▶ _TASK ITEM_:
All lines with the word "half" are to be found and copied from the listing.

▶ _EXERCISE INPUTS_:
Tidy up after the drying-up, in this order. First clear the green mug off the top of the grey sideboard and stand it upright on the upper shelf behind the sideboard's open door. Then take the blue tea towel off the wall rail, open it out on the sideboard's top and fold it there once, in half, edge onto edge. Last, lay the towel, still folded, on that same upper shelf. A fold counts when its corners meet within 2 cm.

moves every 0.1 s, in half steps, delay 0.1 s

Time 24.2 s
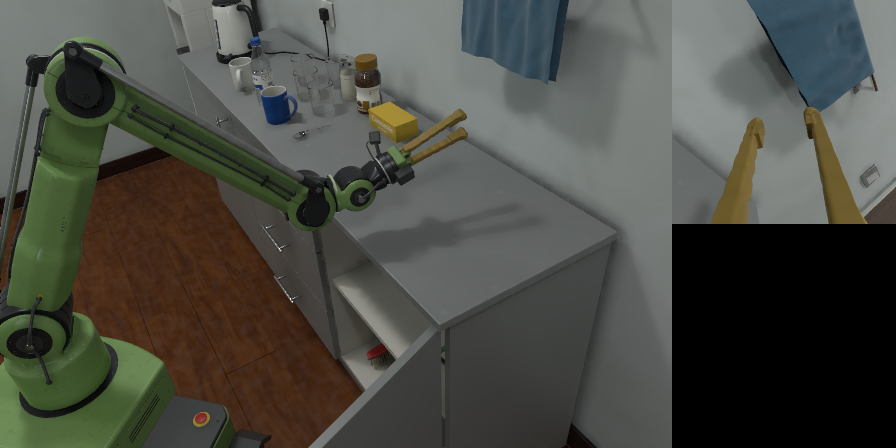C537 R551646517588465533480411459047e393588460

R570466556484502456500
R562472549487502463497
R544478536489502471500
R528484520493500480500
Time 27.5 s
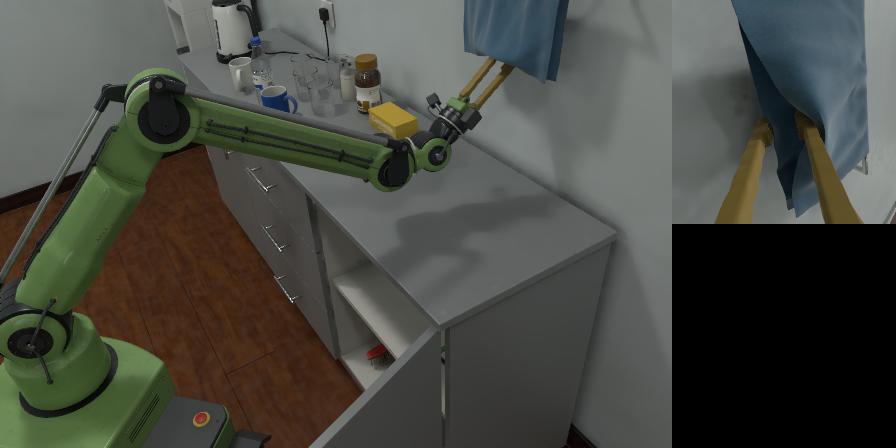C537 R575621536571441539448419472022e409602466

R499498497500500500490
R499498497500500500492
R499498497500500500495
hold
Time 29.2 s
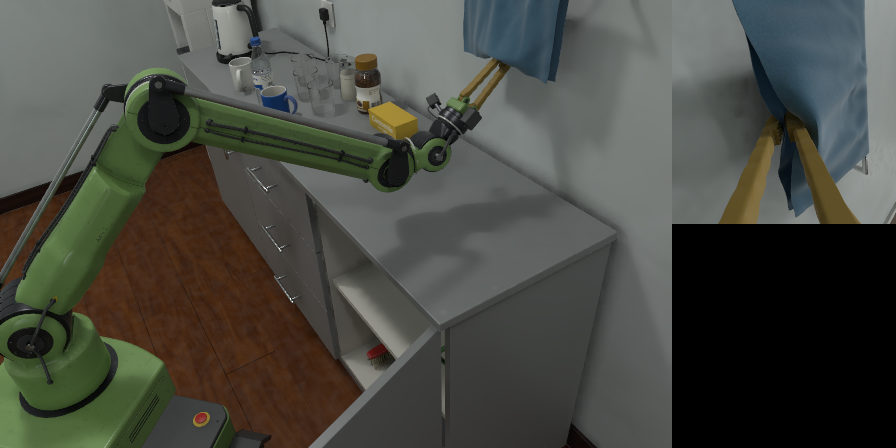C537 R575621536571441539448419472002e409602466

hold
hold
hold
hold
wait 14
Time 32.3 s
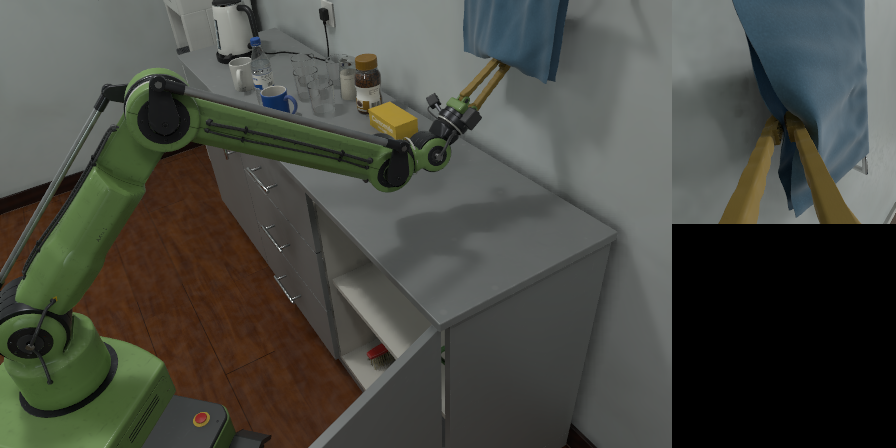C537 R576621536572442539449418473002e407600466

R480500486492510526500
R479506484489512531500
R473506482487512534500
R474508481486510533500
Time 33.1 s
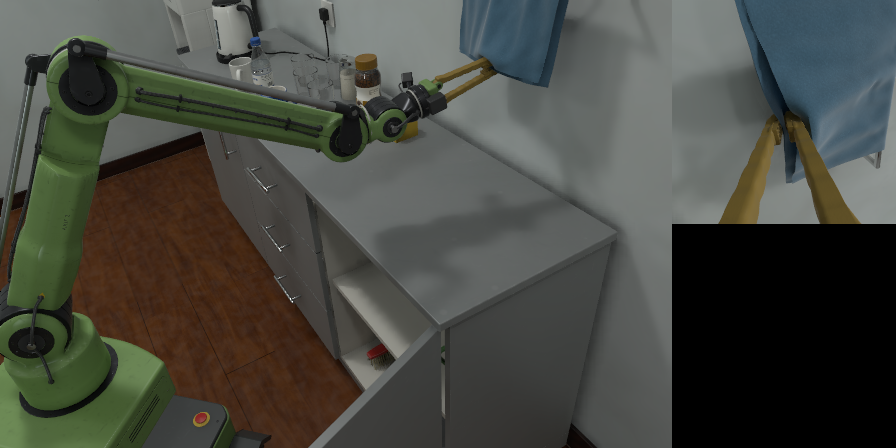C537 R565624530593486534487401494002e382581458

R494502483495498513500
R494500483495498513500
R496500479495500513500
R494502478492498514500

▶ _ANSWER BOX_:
Tidy up after the drying-up, in this order. First clear the green mug off the top of the grey sideboard and stand it upright on the upper shelf behind the sideboard's open door. Then take the blue tea towel off the wall rail, open it out on the sideboard's top and fold it there once, in half, edge onto edge. Last, lay the towel, still folded, on that same upper shelf. A fold counts when its corners meet within 2 cm.
moves every 0.1 s, in half steps, delay 0.1 s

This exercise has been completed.